検討に用いるsiRNAと同程度の分子量を有するfluorescein isothiocyanate (FITC)-Dextranを用いてsonoporationの条件を決定した。検討の結果、種々の要素の内、超音波の出力強度が最も導入効率に寄与する事が明らかとなった (図1. A)。加えて、同様の処理を行った細胞の生存率をWST-8法により検討した。超音波の出力を上昇させるにしたがい、殺細胞効果が上昇する事が明らかとなった (図1. B)。上記と同様の方法により種々の要素の検討を行った結果、bubble liposome濃度が0.2mg/ml, 超音波の照射強度1W/cm2, 超音波の出力時間10秒, bubble liposome添加後30秒という超音波照射の至適条件を決定した。上記方法で決定したsonoporationの条件とLuciferase-siRNAを用いて、RT-112Lucのルシフェラーゼの抑制効果を検討した。処理後、24時間後では有意な抑制効果は確認されないものの、48時間後には他の2群に比べて有意な抑制効果が確認された(図1. C)。
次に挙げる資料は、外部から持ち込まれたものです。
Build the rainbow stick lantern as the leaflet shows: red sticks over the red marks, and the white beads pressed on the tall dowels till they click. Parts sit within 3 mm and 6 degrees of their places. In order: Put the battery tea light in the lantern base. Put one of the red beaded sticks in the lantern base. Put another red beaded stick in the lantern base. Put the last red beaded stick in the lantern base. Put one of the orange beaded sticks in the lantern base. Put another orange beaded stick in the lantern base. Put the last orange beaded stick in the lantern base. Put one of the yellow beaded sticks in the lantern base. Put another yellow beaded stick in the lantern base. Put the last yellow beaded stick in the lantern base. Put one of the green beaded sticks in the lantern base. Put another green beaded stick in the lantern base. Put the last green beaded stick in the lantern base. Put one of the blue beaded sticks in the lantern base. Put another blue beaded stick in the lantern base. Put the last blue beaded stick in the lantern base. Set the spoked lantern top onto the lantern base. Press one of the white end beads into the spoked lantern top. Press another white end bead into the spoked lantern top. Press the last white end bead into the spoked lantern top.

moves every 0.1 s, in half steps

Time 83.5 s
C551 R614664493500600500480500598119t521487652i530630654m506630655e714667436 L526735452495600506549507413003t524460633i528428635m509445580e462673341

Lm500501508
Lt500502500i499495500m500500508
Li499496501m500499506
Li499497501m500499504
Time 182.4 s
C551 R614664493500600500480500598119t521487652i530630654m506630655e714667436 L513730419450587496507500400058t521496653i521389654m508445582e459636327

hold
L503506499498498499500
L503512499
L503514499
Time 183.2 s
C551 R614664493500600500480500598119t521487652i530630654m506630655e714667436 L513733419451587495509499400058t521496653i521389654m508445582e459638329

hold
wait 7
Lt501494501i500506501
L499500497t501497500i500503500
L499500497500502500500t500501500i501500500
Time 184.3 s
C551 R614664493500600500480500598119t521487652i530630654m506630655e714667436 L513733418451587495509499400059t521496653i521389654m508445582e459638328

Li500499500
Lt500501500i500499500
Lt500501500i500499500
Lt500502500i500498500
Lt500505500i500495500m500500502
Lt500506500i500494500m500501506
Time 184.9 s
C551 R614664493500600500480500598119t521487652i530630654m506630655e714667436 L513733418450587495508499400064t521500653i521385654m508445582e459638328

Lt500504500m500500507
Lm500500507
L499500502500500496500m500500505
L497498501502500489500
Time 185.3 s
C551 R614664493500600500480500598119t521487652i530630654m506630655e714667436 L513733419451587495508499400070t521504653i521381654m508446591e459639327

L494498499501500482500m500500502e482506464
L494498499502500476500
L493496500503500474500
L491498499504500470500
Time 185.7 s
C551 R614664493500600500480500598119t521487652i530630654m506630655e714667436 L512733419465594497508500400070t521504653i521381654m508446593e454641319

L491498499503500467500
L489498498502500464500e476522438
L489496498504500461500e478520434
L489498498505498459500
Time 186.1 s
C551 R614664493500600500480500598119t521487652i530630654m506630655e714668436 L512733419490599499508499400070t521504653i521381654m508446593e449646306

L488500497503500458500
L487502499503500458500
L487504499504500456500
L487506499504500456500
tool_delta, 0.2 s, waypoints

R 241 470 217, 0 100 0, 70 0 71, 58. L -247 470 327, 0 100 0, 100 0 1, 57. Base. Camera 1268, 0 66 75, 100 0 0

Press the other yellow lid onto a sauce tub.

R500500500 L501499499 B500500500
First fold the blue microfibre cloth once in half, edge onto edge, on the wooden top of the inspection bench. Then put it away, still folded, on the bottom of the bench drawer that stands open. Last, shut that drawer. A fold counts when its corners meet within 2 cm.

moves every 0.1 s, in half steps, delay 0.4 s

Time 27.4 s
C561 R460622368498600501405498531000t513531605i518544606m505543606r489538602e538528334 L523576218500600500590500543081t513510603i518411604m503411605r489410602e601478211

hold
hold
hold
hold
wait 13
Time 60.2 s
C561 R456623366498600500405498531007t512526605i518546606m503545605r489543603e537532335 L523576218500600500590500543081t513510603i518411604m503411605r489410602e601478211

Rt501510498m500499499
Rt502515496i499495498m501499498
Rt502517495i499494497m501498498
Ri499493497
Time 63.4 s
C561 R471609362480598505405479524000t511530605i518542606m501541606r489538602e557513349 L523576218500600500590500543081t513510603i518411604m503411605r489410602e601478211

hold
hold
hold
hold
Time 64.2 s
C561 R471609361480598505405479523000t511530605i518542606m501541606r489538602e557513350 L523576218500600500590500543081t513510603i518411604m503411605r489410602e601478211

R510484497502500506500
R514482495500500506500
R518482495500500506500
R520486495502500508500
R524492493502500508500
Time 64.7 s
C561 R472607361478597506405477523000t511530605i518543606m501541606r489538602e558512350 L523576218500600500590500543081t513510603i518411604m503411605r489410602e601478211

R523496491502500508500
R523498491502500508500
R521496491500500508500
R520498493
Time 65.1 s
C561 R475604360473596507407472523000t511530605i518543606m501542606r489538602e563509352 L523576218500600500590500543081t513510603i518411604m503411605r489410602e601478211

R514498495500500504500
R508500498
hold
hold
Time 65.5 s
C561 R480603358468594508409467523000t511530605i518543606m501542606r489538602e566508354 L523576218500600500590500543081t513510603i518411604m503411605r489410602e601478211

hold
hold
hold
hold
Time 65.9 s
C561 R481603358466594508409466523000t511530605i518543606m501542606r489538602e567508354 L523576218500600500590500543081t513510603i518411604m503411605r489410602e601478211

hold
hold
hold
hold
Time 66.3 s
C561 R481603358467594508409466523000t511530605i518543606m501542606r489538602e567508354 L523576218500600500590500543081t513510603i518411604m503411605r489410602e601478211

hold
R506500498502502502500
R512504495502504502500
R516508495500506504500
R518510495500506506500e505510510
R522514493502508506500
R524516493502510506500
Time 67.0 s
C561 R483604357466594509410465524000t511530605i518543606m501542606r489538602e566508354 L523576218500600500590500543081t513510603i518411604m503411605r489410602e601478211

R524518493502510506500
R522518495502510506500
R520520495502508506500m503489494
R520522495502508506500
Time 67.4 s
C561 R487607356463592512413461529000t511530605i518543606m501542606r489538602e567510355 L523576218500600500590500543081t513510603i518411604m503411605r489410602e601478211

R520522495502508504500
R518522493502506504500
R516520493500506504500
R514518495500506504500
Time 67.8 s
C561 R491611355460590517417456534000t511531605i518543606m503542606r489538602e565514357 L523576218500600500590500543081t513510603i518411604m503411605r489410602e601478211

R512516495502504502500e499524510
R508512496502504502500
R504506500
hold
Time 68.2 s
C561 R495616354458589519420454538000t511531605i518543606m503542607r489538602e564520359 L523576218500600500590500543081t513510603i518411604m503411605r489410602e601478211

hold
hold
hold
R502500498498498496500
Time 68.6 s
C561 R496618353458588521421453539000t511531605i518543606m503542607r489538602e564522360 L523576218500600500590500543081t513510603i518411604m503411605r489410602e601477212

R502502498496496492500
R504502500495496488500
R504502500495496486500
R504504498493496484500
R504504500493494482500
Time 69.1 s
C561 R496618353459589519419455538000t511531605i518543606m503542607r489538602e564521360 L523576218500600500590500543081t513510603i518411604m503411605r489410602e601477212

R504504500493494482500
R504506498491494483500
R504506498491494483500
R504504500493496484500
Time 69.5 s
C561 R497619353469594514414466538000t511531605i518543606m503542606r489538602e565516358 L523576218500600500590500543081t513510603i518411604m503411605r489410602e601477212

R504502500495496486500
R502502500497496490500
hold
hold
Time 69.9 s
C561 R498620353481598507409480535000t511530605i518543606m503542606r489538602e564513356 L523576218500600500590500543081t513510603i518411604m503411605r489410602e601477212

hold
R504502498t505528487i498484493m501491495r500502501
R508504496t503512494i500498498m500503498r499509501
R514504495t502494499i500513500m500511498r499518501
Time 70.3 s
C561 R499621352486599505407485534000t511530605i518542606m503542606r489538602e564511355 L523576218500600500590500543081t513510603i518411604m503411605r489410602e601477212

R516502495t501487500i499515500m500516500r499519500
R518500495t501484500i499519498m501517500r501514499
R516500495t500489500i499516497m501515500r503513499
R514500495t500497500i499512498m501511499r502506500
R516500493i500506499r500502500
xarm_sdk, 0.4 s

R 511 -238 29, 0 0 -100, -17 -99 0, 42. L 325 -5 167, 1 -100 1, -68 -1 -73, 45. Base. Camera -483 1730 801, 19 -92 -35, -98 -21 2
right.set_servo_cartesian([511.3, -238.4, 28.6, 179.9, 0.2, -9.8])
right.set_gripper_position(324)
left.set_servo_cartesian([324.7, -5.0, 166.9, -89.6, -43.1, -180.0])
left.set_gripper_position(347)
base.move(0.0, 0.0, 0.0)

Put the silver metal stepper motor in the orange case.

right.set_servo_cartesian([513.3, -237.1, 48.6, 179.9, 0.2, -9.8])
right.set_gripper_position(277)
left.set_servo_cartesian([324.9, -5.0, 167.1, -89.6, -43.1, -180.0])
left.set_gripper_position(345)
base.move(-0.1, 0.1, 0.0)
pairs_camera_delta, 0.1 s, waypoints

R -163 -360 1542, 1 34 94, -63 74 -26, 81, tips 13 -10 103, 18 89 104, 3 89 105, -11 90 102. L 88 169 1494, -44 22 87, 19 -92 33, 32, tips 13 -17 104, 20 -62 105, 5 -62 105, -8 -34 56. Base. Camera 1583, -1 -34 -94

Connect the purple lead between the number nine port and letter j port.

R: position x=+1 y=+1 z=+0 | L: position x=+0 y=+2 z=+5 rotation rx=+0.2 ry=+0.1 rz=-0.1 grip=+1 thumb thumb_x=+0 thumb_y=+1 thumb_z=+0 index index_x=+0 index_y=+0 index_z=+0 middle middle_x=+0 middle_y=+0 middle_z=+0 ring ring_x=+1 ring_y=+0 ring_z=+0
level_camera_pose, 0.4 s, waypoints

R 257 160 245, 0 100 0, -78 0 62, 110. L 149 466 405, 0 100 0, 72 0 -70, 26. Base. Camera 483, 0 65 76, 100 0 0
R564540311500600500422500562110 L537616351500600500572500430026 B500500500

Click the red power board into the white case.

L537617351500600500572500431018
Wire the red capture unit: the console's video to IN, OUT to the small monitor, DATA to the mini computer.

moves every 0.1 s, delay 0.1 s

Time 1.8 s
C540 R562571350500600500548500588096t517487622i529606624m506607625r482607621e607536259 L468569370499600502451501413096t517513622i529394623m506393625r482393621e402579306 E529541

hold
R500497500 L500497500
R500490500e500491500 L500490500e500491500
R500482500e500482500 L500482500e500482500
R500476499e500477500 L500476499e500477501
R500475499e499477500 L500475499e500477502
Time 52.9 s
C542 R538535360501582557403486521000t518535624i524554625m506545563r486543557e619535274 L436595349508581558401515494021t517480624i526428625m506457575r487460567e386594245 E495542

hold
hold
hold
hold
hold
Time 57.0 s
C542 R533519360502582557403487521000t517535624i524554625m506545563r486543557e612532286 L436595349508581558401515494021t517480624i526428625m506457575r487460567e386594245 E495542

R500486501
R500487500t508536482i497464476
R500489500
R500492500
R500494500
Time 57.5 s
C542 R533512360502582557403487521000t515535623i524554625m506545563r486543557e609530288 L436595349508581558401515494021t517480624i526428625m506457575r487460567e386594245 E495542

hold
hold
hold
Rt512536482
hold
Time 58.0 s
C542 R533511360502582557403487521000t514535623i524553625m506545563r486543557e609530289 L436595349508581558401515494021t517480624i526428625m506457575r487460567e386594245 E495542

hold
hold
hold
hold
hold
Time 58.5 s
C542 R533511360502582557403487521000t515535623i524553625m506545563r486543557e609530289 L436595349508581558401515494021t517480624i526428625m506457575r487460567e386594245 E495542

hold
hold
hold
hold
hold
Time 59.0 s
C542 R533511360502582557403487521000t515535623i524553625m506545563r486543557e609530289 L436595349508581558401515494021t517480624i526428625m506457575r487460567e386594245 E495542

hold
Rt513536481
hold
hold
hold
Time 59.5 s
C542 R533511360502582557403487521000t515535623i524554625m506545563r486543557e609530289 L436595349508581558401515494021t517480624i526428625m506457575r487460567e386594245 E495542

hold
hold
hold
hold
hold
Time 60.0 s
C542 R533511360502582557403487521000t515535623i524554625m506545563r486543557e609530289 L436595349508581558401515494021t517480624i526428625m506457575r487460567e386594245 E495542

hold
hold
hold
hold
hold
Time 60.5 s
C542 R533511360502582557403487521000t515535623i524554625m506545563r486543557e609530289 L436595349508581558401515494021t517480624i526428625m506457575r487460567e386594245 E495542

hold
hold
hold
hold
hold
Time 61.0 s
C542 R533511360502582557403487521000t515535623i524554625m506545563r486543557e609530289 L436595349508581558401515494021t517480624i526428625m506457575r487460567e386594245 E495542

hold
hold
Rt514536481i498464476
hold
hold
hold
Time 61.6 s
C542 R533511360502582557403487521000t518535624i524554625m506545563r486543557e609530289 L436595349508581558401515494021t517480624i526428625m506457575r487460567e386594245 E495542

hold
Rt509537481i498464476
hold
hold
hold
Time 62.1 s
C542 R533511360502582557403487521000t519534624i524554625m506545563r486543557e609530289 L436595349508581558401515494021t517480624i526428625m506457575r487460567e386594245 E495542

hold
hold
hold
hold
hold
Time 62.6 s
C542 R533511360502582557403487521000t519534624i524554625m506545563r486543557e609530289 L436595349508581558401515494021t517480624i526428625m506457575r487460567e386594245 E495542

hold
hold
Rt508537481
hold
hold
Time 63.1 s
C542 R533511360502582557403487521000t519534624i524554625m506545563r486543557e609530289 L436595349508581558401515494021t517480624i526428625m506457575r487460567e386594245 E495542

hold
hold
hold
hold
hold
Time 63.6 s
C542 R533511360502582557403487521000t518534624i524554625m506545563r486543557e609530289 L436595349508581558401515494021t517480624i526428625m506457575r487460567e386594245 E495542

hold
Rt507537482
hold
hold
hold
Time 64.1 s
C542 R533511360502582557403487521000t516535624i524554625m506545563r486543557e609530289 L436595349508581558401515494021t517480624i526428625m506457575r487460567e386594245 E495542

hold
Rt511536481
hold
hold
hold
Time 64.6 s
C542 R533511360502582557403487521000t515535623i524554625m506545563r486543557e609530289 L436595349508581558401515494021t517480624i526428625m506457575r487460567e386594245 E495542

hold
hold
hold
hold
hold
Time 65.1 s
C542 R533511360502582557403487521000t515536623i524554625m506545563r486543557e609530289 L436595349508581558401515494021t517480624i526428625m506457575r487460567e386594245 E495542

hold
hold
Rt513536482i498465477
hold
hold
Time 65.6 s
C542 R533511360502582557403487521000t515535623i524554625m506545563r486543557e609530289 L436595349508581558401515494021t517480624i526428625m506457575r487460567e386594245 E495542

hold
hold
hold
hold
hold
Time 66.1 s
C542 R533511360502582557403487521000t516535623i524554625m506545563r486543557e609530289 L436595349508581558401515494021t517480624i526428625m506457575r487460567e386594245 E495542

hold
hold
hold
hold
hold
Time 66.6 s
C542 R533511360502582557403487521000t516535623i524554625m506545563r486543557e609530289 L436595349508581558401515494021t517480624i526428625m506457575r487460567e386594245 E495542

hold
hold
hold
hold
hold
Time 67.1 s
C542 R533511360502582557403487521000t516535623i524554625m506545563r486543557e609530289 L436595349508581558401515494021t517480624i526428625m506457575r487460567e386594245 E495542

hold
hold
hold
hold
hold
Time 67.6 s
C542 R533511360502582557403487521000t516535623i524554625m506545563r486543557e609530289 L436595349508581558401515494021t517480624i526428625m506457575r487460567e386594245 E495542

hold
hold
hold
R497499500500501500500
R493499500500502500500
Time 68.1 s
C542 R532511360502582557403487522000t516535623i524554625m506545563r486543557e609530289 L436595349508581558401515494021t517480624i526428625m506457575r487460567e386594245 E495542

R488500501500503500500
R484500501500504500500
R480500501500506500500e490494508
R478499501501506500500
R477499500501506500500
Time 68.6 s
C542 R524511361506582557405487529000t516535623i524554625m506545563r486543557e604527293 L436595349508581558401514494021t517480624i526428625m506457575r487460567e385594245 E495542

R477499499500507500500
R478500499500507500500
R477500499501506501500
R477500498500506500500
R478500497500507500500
sonoporationはジェット流を用いて細胞膜の透過性を亢進させるため、超音波の強い出力や高濃度のbubble liposomeなどの過度の条件下では不可逆的な膜透過を招き、遺伝子抑制以外の操作そのものによる細胞障害が高まると考えられる。本研究において決定した遺伝子抑制以外で細胞障害のない条件下でのsonoporationとsiRNAを用いた遺伝子抑制においては、処理後48時間後から安定的な抑制効果が得られる事が示唆された。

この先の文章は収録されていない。